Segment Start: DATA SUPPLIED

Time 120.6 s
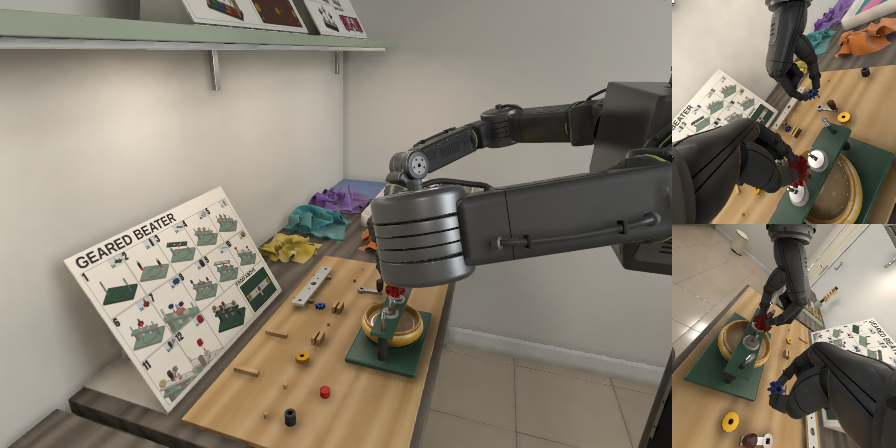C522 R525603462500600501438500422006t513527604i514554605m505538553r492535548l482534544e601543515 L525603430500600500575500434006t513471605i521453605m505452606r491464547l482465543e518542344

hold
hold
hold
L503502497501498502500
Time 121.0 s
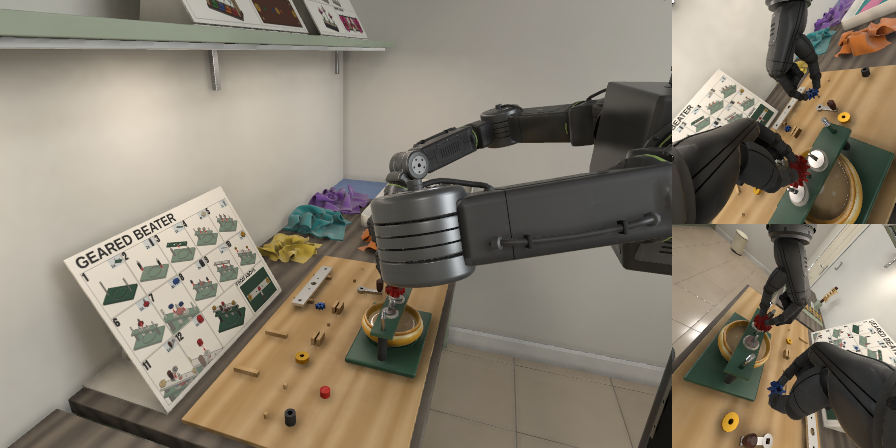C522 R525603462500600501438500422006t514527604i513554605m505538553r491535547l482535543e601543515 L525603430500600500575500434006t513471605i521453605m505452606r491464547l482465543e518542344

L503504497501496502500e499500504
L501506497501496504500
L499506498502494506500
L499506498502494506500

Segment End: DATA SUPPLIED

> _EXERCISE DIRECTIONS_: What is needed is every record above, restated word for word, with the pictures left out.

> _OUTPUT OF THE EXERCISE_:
Time 120.6 s
C522 R525603462500600501438500422006t513527604i514554605m505538553r492535548l482534544e601543515 L525603430500600500575500434006t513471605i521453605m505452606r491464547l482465543e518542344

hold
hold
hold
L503502497501498502500
Time 121.0 s
C522 R525603462500600501438500422006t514527604i513554605m505538553r491535547l482535543e601543515 L525603430500600500575500434006t513471605i521453605m505452606r491464547l482465543e518542344

L503504497501496502500e499500504
L501506497501496504500
L499506498502494506500
L499506498502494506500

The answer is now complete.